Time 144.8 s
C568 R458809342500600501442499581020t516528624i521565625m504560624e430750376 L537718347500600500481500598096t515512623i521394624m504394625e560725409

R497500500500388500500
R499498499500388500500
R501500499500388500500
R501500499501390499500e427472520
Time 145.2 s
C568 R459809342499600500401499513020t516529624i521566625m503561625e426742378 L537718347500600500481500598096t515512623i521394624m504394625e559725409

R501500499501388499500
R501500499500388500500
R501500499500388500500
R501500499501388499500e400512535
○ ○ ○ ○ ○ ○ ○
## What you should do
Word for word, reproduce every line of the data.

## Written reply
Time 144.8 s
C568 R458809342500600501442499581020t516528624i521565625m504560624e430750376 L537718347500600500481500598096t515512623i521394624m504394625e560725409

R497500500500388500500
R499498499500388500500
R501500499500388500500
R501500499501390499500e427472520
Time 145.2 s
C568 R459809342499600500401499513020t516529624i521566625m503561625e426742378 L537718347500600500481500598096t515512623i521394624m504394625e559725409

R501500499501388499500
R501500499500388500500
R501500499500388500500
R501500499501388499500e400512535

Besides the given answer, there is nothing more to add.